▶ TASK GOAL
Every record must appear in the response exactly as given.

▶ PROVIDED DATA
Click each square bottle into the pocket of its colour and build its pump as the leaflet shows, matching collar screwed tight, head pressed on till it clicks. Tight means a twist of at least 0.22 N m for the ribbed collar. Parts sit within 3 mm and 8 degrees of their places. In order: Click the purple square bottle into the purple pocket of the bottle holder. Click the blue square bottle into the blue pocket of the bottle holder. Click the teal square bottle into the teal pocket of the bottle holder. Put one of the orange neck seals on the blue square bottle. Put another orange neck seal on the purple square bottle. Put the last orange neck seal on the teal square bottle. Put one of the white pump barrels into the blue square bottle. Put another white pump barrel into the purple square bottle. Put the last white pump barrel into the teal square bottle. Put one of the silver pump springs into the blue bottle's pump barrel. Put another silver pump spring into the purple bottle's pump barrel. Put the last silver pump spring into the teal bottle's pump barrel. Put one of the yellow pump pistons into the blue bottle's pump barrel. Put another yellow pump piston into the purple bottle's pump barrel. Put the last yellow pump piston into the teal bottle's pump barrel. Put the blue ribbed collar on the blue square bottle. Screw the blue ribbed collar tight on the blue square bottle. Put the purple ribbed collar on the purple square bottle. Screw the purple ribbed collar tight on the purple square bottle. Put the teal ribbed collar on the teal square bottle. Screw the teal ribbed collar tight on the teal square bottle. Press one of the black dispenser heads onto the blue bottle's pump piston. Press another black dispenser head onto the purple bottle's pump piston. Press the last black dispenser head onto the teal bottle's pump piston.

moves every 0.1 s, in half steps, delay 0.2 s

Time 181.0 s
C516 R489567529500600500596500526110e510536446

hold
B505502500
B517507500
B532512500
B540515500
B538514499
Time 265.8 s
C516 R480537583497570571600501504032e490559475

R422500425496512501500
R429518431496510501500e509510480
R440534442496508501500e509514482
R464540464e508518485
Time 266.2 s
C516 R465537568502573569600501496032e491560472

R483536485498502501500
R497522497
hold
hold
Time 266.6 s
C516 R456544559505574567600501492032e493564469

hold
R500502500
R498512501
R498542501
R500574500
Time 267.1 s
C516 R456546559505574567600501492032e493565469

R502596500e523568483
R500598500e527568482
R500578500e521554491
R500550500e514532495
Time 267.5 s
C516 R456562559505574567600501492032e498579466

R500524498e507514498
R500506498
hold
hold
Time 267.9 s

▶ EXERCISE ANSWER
Click each square bottle into the pocket of its colour and build its pump as the leaflet shows, matching collar screwed tight, head pressed on till it clicks. Tight means a twist of at least 0.22 N m for the ribbed collar. Parts sit within 3 mm and 8 degrees of their places. In order: Click the purple square bottle into the purple pocket of the bottle holder. Click the blue square bottle into the blue pocket of the bottle holder. Click the teal square bottle into the teal pocket of the bottle holder. Put one of the orange neck seals on the blue square bottle. Put another orange neck seal on the purple square bottle. Put the last orange neck seal on the teal square bottle. Put one of the white pump barrels into the blue square bottle. Put another white pump barrel into the purple square bottle. Put the last white pump barrel into the teal square bottle. Put one of the silver pump springs into the blue bottle's pump barrel. Put another silver pump spring into the purple bottle's pump barrel. Put the last silver pump spring into the teal bottle's pump barrel. Put one of the yellow pump pistons into the blue bottle's pump barrel. Put another yellow pump piston into the purple bottle's pump barrel. Put the last yellow pump piston into the teal bottle's pump barrel. Put the blue ribbed collar on the blue square bottle. Screw the blue ribbed collar tight on the blue square bottle. Put the purple ribbed collar on the purple square bottle. Screw the purple ribbed collar tight on the purple square bottle. Put the teal ribbed collar on the teal square bottle. Screw the teal ribbed collar tight on the teal square bottle. Press one of the black dispenser heads onto the blue bottle's pump piston. Press another black dispenser head onto the purple bottle's pump piston. Press the last black dispenser head onto the teal bottle's pump piston.

moves every 0.1 s, in half steps, delay 0.2 s

Time 181.0 s
C516 R489567529500600500596500526110e510536446

hold
B505502500
B517507500
B532512500
B540515500
B538514499
Time 265.8 s
C516 R480537583497570571600501504032e490559475

R422500425496512501500
R429518431496510501500e509510480
R440534442496508501500e509514482
R464540464e508518485
Time 266.2 s
C516 R465537568502573569600501496032e491560472

R483536485498502501500
R497522497
hold
hold
Time 266.6 s
C516 R456544559505574567600501492032e493564469

hold
R500502500
R498512501
R498542501
R500574500
Time 267.1 s
C516 R456546559505574567600501492032e493565469

R502596500e523568483
R500598500e527568482
R500578500e521554491
R500550500e514532495
Time 267.5 s
C516 R456562559505574567600501492032e498579466

R500524498e507514498
R500506498
hold
hold
Time 267.9 s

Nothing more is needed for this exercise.